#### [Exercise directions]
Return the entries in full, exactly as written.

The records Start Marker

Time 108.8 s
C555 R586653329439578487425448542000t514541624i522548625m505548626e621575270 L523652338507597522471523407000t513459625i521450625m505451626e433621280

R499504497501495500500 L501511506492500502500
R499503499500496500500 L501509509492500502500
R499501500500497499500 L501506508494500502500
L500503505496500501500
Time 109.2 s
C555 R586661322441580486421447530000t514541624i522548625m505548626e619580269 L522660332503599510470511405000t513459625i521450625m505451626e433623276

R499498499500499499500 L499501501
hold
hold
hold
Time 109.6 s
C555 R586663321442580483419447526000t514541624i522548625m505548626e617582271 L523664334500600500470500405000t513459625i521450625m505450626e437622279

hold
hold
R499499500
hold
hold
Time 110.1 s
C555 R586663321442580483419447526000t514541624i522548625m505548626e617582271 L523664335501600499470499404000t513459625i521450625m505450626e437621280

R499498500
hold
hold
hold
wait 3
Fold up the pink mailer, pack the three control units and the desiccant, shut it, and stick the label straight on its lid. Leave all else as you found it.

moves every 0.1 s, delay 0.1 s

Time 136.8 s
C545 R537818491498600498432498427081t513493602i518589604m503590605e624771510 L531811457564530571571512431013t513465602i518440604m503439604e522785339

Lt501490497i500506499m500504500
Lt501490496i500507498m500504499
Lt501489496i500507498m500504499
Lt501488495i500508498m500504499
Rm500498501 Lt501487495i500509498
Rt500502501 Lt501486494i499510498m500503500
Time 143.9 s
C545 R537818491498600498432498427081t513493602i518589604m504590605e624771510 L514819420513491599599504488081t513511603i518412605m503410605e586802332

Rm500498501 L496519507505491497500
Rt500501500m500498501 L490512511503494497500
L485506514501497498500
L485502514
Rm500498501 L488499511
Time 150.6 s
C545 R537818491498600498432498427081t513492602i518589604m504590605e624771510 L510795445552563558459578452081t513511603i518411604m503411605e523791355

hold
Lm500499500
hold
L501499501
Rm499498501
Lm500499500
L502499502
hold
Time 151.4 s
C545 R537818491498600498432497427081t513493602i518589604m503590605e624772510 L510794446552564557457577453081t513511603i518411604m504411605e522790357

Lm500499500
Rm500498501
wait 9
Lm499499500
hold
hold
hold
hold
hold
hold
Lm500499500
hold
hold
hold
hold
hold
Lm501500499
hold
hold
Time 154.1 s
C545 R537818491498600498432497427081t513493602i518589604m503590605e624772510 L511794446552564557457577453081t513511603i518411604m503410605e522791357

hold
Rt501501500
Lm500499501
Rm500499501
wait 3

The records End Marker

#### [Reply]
Time 108.8 s
C555 R586653329439578487425448542000t514541624i522548625m505548626e621575270 L523652338507597522471523407000t513459625i521450625m505451626e433621280

R499504497501495500500 L501511506492500502500
R499503499500496500500 L501509509492500502500
R499501500500497499500 L501506508494500502500
L500503505496500501500
Time 109.2 s
C555 R586661322441580486421447530000t514541624i522548625m505548626e619580269 L522660332503599510470511405000t513459625i521450625m505451626e433623276

R499498499500499499500 L499501501
hold
hold
hold
Time 109.6 s
C555 R586663321442580483419447526000t514541624i522548625m505548626e617582271 L523664334500600500470500405000t513459625i521450625m505450626e437622279

hold
hold
R499499500
hold
hold
Time 110.1 s
C555 R586663321442580483419447526000t514541624i522548625m505548626e617582271 L523664335501600499470499404000t513459625i521450625m505450626e437621280

R499498500
hold
hold
hold
wait 3
Fold up the pink mailer, pack the three control units and the desiccant, shut it, and stick the label straight on its lid. Leave all else as you found it.

moves every 0.1 s, delay 0.1 s

Time 136.8 s
C545 R537818491498600498432498427081t513493602i518589604m503590605e624771510 L531811457564530571571512431013t513465602i518440604m503439604e522785339

Lt501490497i500506499m500504500
Lt501490496i500507498m500504499
Lt501489496i500507498m500504499
Lt501488495i500508498m500504499
Rm500498501 Lt501487495i500509498
Rt500502501 Lt501486494i499510498m500503500
Time 143.9 s
C545 R537818491498600498432498427081t513493602i518589604m504590605e624771510 L514819420513491599599504488081t513511603i518412605m503410605e586802332

Rm500498501 L496519507505491497500
Rt500501500m500498501 L490512511503494497500
L485506514501497498500
L485502514
Rm500498501 L488499511
Time 150.6 s
C545 R537818491498600498432498427081t513492602i518589604m504590605e624771510 L510795445552563558459578452081t513511603i518411604m503411605e523791355

hold
Lm500499500
hold
L501499501
Rm499498501
Lm500499500
L502499502
hold
Time 151.4 s
C545 R537818491498600498432497427081t513493602i518589604m503590605e624772510 L510794446552564557457577453081t513511603i518411604m504411605e522790357

Lm500499500
Rm500498501
wait 9
Lm499499500
hold
hold
hold
hold
hold
hold
Lm500499500
hold
hold
hold
hold
hold
Lm501500499
hold
hold
Time 154.1 s
C545 R537818491498600498432497427081t513493602i518589604m503590605e624772510 L511794446552564557457577453081t513511603i518411604m503410605e522791357

hold
Rt501501500
Lm500499501
Rm500499501
wait 3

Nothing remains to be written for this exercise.